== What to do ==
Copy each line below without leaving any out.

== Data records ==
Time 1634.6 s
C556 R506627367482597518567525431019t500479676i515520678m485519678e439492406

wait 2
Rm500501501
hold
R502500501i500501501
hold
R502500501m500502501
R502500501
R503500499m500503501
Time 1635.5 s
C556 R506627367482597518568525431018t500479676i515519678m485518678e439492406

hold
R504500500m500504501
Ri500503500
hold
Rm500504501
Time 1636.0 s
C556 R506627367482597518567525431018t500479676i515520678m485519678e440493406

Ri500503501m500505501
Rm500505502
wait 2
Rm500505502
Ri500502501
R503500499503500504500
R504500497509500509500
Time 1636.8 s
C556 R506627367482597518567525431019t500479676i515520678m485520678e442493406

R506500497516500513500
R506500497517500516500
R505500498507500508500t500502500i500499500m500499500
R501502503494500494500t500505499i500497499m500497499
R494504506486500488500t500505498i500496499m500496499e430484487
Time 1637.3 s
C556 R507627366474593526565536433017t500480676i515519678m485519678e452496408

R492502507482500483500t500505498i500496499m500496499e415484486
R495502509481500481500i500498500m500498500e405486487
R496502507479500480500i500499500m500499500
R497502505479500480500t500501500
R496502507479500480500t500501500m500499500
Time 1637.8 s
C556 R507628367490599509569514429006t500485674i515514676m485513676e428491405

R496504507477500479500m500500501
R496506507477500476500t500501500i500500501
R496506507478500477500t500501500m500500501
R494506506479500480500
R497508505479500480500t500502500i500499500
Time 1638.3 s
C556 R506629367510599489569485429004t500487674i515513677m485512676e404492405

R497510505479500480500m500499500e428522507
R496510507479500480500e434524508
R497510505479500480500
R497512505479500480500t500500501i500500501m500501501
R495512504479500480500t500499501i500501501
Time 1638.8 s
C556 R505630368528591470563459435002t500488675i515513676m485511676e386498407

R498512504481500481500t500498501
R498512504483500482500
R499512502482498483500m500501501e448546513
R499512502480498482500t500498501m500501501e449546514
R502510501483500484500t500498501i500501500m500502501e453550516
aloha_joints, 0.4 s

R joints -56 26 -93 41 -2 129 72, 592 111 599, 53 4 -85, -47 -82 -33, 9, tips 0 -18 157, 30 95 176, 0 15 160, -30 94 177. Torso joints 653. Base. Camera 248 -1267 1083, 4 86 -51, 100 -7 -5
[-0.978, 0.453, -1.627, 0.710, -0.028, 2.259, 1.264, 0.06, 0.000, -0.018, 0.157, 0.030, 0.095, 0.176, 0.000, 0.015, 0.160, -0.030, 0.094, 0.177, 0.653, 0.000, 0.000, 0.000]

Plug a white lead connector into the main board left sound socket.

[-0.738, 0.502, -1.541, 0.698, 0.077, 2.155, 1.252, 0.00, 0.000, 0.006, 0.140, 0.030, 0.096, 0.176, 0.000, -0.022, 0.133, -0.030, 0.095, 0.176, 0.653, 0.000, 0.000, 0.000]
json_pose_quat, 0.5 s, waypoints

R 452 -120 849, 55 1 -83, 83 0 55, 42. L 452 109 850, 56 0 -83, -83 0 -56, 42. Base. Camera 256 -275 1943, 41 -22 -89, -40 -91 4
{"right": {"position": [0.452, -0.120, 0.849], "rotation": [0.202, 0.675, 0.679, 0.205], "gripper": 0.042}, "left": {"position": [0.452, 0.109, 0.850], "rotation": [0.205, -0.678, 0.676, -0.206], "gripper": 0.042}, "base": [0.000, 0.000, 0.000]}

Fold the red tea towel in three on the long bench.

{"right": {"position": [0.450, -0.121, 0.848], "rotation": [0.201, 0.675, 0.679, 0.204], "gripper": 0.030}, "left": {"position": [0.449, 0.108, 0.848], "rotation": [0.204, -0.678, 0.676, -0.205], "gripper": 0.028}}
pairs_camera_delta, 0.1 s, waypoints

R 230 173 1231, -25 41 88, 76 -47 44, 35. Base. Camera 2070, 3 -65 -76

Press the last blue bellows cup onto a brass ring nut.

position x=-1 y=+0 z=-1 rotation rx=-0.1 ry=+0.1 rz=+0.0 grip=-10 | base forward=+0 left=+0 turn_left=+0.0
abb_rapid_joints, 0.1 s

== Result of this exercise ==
Time 1634.6 s
C556 R506627367482597518567525431019t500479676i515520678m485519678e439492406

wait 2
Rm500501501
hold
R502500501i500501501
hold
R502500501m500502501
R502500501
R503500499m500503501
Time 1635.5 s
C556 R506627367482597518568525431018t500479676i515519678m485518678e439492406

hold
R504500500m500504501
Ri500503500
hold
Rm500504501
Time 1636.0 s
C556 R506627367482597518567525431018t500479676i515520678m485519678e440493406

Ri500503501m500505501
Rm500505502
wait 2
Rm500505502
Ri500502501
R503500499503500504500
R504500497509500509500
Time 1636.8 s
C556 R506627367482597518567525431019t500479676i515520678m485520678e442493406

R506500497516500513500
R506500497517500516500
R505500498507500508500t500502500i500499500m500499500
R501502503494500494500t500505499i500497499m500497499
R494504506486500488500t500505498i500496499m500496499e430484487
Time 1637.3 s
C556 R507627366474593526565536433017t500480676i515519678m485519678e452496408

R492502507482500483500t500505498i500496499m500496499e415484486
R495502509481500481500i500498500m500498500e405486487
R496502507479500480500i500499500m500499500
R497502505479500480500t500501500
R496502507479500480500t500501500m500499500
Time 1637.8 s
C556 R507628367490599509569514429006t500485674i515514676m485513676e428491405

R496504507477500479500m500500501
R496506507477500476500t500501500i500500501
R496506507478500477500t500501500m500500501
R494506506479500480500
R497508505479500480500t500502500i500499500
Time 1638.3 s
C556 R506629367510599489569485429004t500487674i515513677m485512676e404492405

R497510505479500480500m500499500e428522507
R496510507479500480500e434524508
R497510505479500480500
R497512505479500480500t500500501i500500501m500501501
R495512504479500480500t500499501i500501501
Time 1638.8 s
C556 R505630368528591470563459435002t500488675i515513676m485511676e386498407

R498512504481500481500t500498501
R498512504483500482500
R499512502482498483500m500501501e448546513
R499512502480498482500t500498501m500501501e449546514
R502510501483500484500t500498501i500501500m500502501e453550516
aloha_joints, 0.4 s

R joints -56 26 -93 41 -2 129 72, 592 111 599, 53 4 -85, -47 -82 -33, 9, tips 0 -18 157, 30 95 176, 0 15 160, -30 94 177. Torso joints 653. Base. Camera 248 -1267 1083, 4 86 -51, 100 -7 -5
[-0.978, 0.453, -1.627, 0.710, -0.028, 2.259, 1.264, 0.06, 0.000, -0.018, 0.157, 0.030, 0.095, 0.176, 0.000, 0.015, 0.160, -0.030, 0.094, 0.177, 0.653, 0.000, 0.000, 0.000]

Plug a white lead connector into the main board left sound socket.

[-0.738, 0.502, -1.541, 0.698, 0.077, 2.155, 1.252, 0.00, 0.000, 0.006, 0.140, 0.030, 0.096, 0.176, 0.000, -0.022, 0.133, -0.030, 0.095, 0.176, 0.653, 0.000, 0.000, 0.000]
json_pose_quat, 0.5 s, waypoints

R 452 -120 849, 55 1 -83, 83 0 55, 42. L 452 109 850, 56 0 -83, -83 0 -56, 42. Base. Camera 256 -275 1943, 41 -22 -89, -40 -91 4
{"right": {"position": [0.452, -0.120, 0.849], "rotation": [0.202, 0.675, 0.679, 0.205], "gripper": 0.042}, "left": {"position": [0.452, 0.109, 0.850], "rotation": [0.205, -0.678, 0.676, -0.206], "gripper": 0.042}, "base": [0.000, 0.000, 0.000]}

Fold the red tea towel in three on the long bench.

{"right": {"position": [0.450, -0.121, 0.848], "rotation": [0.201, 0.675, 0.679, 0.204], "gripper": 0.030}, "left": {"position": [0.449, 0.108, 0.848], "rotation": [0.204, -0.678, 0.676, -0.205], "gripper": 0.028}}
pairs_camera_delta, 0.1 s, waypoints

R 230 173 1231, -25 41 88, 76 -47 44, 35. Base. Camera 2070, 3 -65 -76

Press the last blue bellows cup onto a brass ring nut.

position x=-1 y=+0 z=-1 rotation rx=-0.1 ry=+0.1 rz=+0.0 grip=-10 | base forward=+0 left=+0 turn_left=+0.0
abb_rapid_joints, 0.1 s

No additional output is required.